Karolina regarda longuement Erlendur, d’un air grave.

– Je crois que vous feriez mieux de partir, déclara-t-elle.

– Lui avez-vous dit quelque chose qui aurait pu provoquer la série d’événements qui ont conduit à son suicide ?

– Je n’ai plus rien à vous dire.

– Avez-vous joué un rôle dans le décès de Maria ?

Karolina se leva, s’avança vers l’entrée et lui ouvrit la porte.

– Allez-vous-en, répéta-t-elle.

Erlendur s’était également levé et l’avait suivie.

– Pensez-vous avoir joué le moindre rôle dans ce qui est arrivé à Maria ? s’entêta-t-il.

– Non, répondit Karolina. Elle allait mal. Elle s’est suicidée. Vous voulez bien partir ?

– Baldvin vous a-t-il parlé de l’expérience qu’il a faite alors qu’il étudiait la médecine à l’université ? Il a participé à plonger en état de mort temporaire un jeune homme qu’il a ensuite ramené à la vie. Le saviez-vous ?

– De quoi est-ce que vous parlez ?

– Je crois que ç’a été le coup de grâce, observa Erlendur.

– Comment ça ?

– Posez la question à Baldvin. Demandez-lui s’il connaît quelqu’un du nom de Tryggvi.
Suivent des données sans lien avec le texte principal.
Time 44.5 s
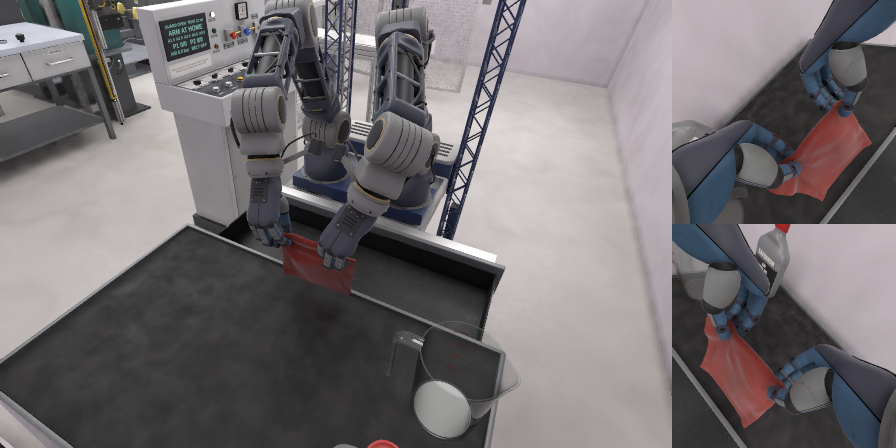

S’il a gardé contact avec lui. Demandez-lui tout ça.

– Allez-vous enfin vous décider à partir ? s’irrita Karolina.

Debout dans l’embrasure de la porte, Erlendur se refusait à jeter l’éponge. Le visage de Karolina était rouge de colère.

– Je crois savoir ce qui est arrivé au chalet, continua-t-il. Et cette histoire n’est pas des plus jolies.

– Je ne comprends pas de quoi vous parlez.

Karolina le poussa vers l’extérieur, mais il ne désarmait pas.

– Dites à Baldvin que je suis au courant pour le défibrillateur, conclut-il lorsque la porte lui claqua au nez.